A spring-gun projects a small rock from the ground with speed $v_0$ at an angle $\theta_0$ above the ground. You have been asked to determine $v_0$. From the way the spring-gun is constructed, you know that to a good approximation $v_0$ is independent of the launch angle. You go to a level, open field, select a launch angle, and measure the horizontal distance the rock travels. You use $g=9.80\,\frac{\mathrm m}{\mathrm s^2}$ and ignore the small height of the end of the spring-gun's barrel above the ground. Since your measurement includes some uncertainty in values measured for the launch angle and for the horizontal range, you repeat the measurement for several launch angles and obtain the results given in [the attached plot]. Ignore air resistance.
(a) Select a way to represent the data well as a straight line.
(b) Use the slope of the best straight-line fit to your data from part (a) to calculate $v_0$.
(c) When the launch angle is $36.9^\circ$, what maximum height above the ground does the rock reach?

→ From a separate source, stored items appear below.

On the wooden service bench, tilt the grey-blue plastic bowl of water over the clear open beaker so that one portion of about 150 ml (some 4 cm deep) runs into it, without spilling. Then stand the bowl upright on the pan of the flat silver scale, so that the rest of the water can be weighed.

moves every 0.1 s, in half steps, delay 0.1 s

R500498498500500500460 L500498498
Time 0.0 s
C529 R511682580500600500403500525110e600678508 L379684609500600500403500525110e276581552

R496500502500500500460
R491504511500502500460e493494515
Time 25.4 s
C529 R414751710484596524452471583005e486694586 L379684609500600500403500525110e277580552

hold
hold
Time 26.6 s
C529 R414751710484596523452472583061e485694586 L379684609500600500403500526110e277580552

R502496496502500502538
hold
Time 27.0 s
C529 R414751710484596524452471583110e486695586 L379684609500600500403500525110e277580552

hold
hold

Part (a): I've computed as a least-squares linear fit for the data
$$x(\theta)=9.34\,\mathrm m+\left(0.002\,\frac{\mathrm m}{\mathrm{deg}}\right)\theta$$
but on its own, this doesn't seem very useful because (1) the relationship between the distance $x$ and the launch angle $\theta$ clearly doesn't look linear (in fact we know that $x=\frac{{v_0}^2\sin2\theta}g$), and (2) I don't see how I could possibly get information about $v_0$ from this model.
So what is the linear relationship I should be looking for?
Edit to Part (a)
Taking the suggestion from the comment/answer, I've plotted $x$ with respect to $s=\sin2\theta$:
where the equation of the line is
$$x(s)=0.147\,\mathrm m+(10.9\,\mathrm m)s$$
Part (b):
The coefficient of $s$ above gives the line's slope, and comparing this to the coefficient we expect for $\sin2\theta$, I solve for $v_0$:
$$\frac{{v_0}^2}g=10.9\,\mathrm m\implies v_0=10.3\,\frac{\mathrm m}{\mathrm s}$$
Part (c): Using the answer from part (b), I find the maximum height via
$$-(v_0\sin36.9^\circ)^2=-2gy_{\rm max}\implies y_{\rm max}=1.96\,\mathrm m$$
To summarize, my questions are
What's going on in part (a)? That is, what kind of answer is most likely expected? (Alas, my textbook only offers solutions for even-numbered exercises.)
Are the solutions for parts (b) and (c) reasonable?
Best Answer
Try defining a new parameter, S, where S = sin(2θ). Now the data looks like a straight line function of S.